Guadalutzin…Tonantzinlupe… 12/12/12
On this auspicious and “once a century” day of the year I am moved to share 12 versions of an image that I was raised to love: La Virgen de Guadalupe.
December 12th is the Feast Day of Our Lady of Guadalupe and obviously this year this is a very special celebration being that it is 12/12/12!
As my Tia Frances shared with me ” This is the year of the woman, the year of feminine energy and healing”
Tonight I went to the Celebracion Guadalupana at the Los Angeles Cathedral of our Lady of the Angels.

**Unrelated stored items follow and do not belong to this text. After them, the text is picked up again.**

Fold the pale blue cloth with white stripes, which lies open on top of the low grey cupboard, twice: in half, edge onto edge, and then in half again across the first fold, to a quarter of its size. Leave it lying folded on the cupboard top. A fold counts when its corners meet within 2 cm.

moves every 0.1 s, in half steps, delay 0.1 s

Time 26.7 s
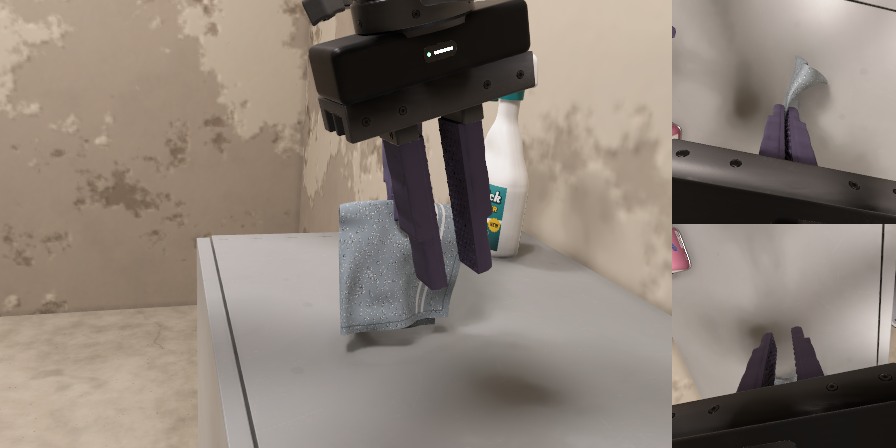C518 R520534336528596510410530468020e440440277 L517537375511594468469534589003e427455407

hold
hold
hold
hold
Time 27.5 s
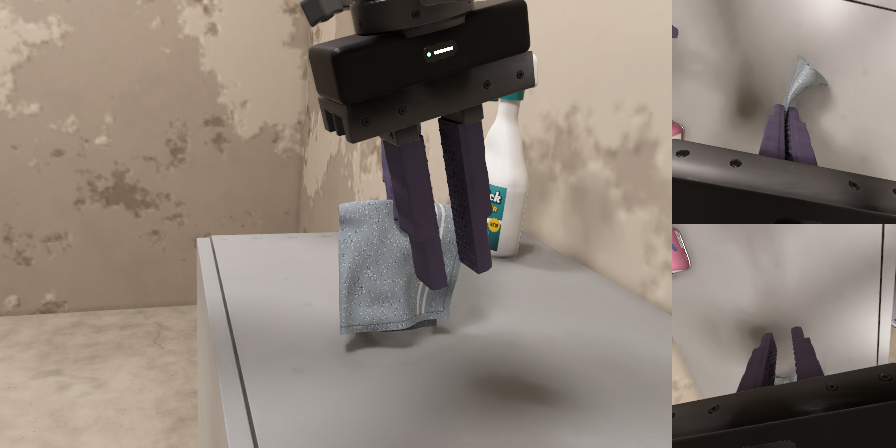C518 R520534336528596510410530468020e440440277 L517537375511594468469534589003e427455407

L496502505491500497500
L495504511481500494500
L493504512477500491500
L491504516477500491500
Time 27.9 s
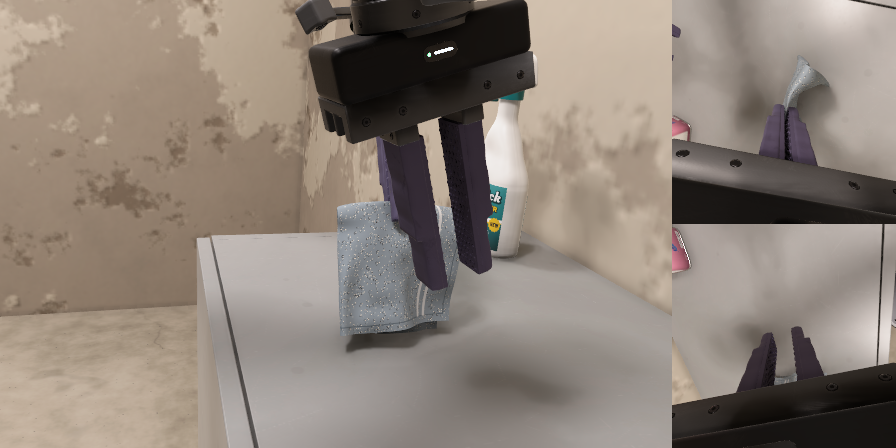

The evening started out with Danzantes filling the plaza with the smell of Copal, the rhythmically strong movements of bodies young and old, the mesmerizing swirls of feathered headdresses and the earthly beat of the drums. I lit a candle for my ancestors and kneeled in front of the Guadalupe mosaic outside the cathedral. The dancer with the peacock headdress shed a peacock feather right in front of me… We moved into the church and listened to a youth orchestra, the church choir and mariachis. The sound in that cathedral is stunning. The MC, speaking in Spanish, told the history of the Guadalupe and to my surprise also talked about the Indigenous symbolism of this image of Mexico…finally we sang Las Mañanitas to La Virgencita and the midnight mass began.
I associate her image with my grandparents, with my Mexican roots, with my family on sunday mornings going to church, with the endless burning candles on my parent’s altar, with the medal I got at the Basilica in D.F, with feeling safe as long as I say a little prayer to her, with tattoos on brown skin, with the soothing aroma of roses that actually smell like roses…
I also associate her image with womanhood, power, patience, strength, change, pride, tears, confusion, love, community, wonder, and intrigue.
For a little background on the history of this image here is an excerpt from:
” According to both oral tradition and official versions, a beautiful Mexica woman appeared to Juan Diego and speaking to him in Nahuatl, asked him to tell the bishop that her name was La Virgen de Guadalupe and that she wanted a church built on Tepeyac. When Juan Diego was not believed, as proof of his story, she instructed him to fill his tilma (cape) with roses and take them to the Catholic bishop yet again with instructions to build a church on that same site. When Juan Diego opened his cloak to show the bishop the flowers , instead of roses, the image that we know of today as Our Lady of Guadalupe was miraculously imprinted upon the cotton fabric. That tilma is now enshrined at the Catholic Basilica in Mexico City.
The devout Catholic will tell you that Our Lady of Guadalupe appeared to a peasant by the name of Juan Diego in a demonstration of faith for the conquering Spaniards.
Ask a mestizo or Indigenous person and they will tell you that Our Lady of Guadalupe is really Coatlaxopeuh, another name for Earth Mother Tonantzin, to whom offerings were made on that same hill of Tepeyac hundreds of years before the arrival of the Spaniards.
They will tell you that Tonantzin/Coatlaxopeuh appeared to Cuauhtlatoatzi to inspire hope in a people who were being oppressed by the Spanish and, later when the Church acknowledged Our Lady of Guadalupe as the Patroness of Mexico, to allow the people to continue to honor her in safety.
To many people, she is not either/or, but rather one: TonantzinGuadalupe. Her blend of Indigenous and European features represents the beauty and sacredness of both cultures—not just those of the dominant society. Her face is the face of today’s Mexican, Chicano, Mestizo… The two cultures, reconciled in this moment, acknowledge the uncommon bond of love for the Woman Who is Cloaked with the Sun; the bridge of Light between peoples.“
Her duality echoes inside me… I worship Mother Nature and am blessed by flowers, copal, the moon and the stars. My heart still skips a beat when I smell frankincense and myrrh, when I hear the prayers I know by heart during a Catholic mass, when I say “peace be with you,” first to my mother and father and then to those around me. I pray to the energy of the universe and to those who have gone before me.
On this day I pray for the healing of Mexico, the end of violence against women and the chance for all little girls to take pride in their roots, their dreams and their future.
¡Que Viva La Virgen de Guadalupe y Tonantzin!